If you want to go all solar, you have to consider total energy consumption, which is about 3 TW...
Right, current primary energy use. Converted to electric transportation, heat pumps, etc, 2 TW is about right.
 
  • #6
mfb said:
1/10 works for the US I guess, in Europe you still need the best places to get 1/10 of the installed capacity as average power.

Capacity factor in Arizona is 25%. Today. Not theoretical, it's what realized now.
 
  • #7
Mentors - Request title be changed to

"is it practical to generate all US power by solar PV? "
 
  • #8
Expect one landowner lawsuit per mile, so maybe more trillions for lawyers.
Hooray for NIMBY's. @anorlunda you really nailed it.
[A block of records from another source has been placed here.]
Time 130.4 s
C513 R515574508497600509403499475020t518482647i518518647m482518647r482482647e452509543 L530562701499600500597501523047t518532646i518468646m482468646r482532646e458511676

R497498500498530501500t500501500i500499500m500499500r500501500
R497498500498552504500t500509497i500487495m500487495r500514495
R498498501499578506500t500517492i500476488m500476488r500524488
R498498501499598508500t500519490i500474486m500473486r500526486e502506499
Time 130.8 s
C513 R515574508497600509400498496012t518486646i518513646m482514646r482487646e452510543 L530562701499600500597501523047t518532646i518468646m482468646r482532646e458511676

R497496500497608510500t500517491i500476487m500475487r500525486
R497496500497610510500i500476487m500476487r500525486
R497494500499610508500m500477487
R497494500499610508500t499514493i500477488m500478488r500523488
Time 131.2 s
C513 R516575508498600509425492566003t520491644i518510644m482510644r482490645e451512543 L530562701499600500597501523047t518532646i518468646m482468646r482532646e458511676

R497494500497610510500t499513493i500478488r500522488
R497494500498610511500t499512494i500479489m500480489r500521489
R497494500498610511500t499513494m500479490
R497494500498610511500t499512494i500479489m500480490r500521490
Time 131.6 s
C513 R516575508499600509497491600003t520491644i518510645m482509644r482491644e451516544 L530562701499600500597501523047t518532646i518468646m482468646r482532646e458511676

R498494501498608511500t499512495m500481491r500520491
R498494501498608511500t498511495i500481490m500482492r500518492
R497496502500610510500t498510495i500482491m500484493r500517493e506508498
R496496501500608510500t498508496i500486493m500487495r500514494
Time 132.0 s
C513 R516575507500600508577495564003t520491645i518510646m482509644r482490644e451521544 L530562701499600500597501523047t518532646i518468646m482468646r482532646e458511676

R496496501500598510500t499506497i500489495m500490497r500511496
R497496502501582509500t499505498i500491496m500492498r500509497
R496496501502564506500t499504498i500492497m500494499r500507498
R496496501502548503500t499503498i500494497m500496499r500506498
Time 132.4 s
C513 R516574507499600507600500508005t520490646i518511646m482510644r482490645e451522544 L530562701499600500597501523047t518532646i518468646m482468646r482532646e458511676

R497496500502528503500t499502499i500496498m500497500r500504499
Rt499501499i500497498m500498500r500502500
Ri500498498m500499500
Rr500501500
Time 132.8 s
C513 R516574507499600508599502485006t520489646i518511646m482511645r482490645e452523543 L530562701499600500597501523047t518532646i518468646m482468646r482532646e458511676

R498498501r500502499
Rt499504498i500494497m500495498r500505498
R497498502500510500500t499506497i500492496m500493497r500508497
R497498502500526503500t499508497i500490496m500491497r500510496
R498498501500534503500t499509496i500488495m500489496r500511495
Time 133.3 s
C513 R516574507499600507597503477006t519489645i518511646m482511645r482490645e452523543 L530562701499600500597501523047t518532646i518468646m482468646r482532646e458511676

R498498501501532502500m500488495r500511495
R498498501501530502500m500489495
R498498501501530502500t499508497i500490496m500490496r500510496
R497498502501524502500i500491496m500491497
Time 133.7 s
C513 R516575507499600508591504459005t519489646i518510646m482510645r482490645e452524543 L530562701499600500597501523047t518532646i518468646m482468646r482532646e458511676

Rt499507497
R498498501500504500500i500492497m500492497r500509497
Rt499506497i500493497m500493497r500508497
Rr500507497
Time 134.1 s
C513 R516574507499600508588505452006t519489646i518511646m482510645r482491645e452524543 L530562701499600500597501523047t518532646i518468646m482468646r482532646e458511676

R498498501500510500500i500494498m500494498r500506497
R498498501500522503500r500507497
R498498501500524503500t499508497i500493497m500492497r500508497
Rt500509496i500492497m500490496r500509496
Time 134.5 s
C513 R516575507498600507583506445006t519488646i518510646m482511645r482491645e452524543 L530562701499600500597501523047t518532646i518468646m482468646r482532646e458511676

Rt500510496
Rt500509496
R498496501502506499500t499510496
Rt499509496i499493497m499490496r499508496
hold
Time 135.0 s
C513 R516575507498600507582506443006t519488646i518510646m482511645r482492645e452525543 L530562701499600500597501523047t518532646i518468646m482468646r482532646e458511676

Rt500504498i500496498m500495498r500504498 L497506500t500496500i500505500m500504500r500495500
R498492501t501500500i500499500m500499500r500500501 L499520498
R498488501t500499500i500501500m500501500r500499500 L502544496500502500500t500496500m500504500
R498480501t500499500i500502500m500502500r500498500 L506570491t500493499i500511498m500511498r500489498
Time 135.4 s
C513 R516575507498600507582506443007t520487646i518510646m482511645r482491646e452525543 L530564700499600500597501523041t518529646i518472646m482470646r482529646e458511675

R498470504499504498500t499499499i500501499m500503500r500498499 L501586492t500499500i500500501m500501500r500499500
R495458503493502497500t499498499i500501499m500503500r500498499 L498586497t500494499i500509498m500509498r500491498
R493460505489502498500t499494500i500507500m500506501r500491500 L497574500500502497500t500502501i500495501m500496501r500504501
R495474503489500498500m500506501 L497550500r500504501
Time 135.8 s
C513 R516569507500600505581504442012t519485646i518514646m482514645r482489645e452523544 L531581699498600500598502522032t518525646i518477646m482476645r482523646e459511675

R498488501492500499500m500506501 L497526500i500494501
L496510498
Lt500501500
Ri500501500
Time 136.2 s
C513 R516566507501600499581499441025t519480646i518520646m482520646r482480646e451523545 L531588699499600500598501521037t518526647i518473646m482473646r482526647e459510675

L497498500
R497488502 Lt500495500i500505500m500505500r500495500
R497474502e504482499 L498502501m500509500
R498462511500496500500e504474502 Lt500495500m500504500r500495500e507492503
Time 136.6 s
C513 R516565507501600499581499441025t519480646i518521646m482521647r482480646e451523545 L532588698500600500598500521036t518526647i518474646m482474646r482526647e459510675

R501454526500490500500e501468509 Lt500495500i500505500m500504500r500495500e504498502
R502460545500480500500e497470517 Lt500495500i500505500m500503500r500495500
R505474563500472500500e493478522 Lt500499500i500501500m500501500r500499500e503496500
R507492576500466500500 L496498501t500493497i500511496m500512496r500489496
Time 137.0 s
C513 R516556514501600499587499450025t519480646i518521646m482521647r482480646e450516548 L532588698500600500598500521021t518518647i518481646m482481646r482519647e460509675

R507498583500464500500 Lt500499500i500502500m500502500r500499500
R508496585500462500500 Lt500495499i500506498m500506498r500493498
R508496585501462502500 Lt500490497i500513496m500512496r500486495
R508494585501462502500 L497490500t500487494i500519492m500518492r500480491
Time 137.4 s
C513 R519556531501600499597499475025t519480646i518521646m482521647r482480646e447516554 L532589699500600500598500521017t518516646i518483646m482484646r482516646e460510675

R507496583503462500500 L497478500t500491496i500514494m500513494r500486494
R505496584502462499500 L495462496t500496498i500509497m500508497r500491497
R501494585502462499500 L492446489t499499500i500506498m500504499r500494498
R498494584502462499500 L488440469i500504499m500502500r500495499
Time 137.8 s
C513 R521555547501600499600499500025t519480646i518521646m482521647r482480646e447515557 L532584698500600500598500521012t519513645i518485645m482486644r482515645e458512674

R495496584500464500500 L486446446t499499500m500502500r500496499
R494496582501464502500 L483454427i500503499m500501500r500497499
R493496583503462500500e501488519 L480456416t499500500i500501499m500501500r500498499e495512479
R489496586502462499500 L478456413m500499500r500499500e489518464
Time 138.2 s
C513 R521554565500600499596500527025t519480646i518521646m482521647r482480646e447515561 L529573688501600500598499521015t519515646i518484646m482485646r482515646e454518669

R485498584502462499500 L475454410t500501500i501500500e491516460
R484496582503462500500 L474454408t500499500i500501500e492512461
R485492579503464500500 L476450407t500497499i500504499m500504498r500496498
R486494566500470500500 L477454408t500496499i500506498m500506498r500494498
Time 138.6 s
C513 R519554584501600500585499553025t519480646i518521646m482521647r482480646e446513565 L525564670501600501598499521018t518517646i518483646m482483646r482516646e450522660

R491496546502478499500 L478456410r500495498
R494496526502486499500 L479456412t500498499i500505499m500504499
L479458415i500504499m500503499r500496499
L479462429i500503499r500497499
The whole concept has problems with practicality. Especially the "political" aspect. One example --
1. All of the existing scada systems would need some sort of realtime control, centralized.
2. It would take trillions to upgrade the electric grid. My 2005 WECC map show Texas with 2 tie lines, good luck pushing 80000MW through them or getting TX to change it's 'yee-hah' policy on electric system management. Which will not fit #1 at all.

The point is really that every state can dictate how they want to manage/not manage utilities. And if cooperating is perceived as unwanted control (or whatever), the state has the right to balk. So having states that are proudly unique and somewhat defiant you cannot have a truly functional national e- grid. And yes there are FERC and NERC guidelines about lots of things. And TX and NM (where I am) are still able to do wacky things.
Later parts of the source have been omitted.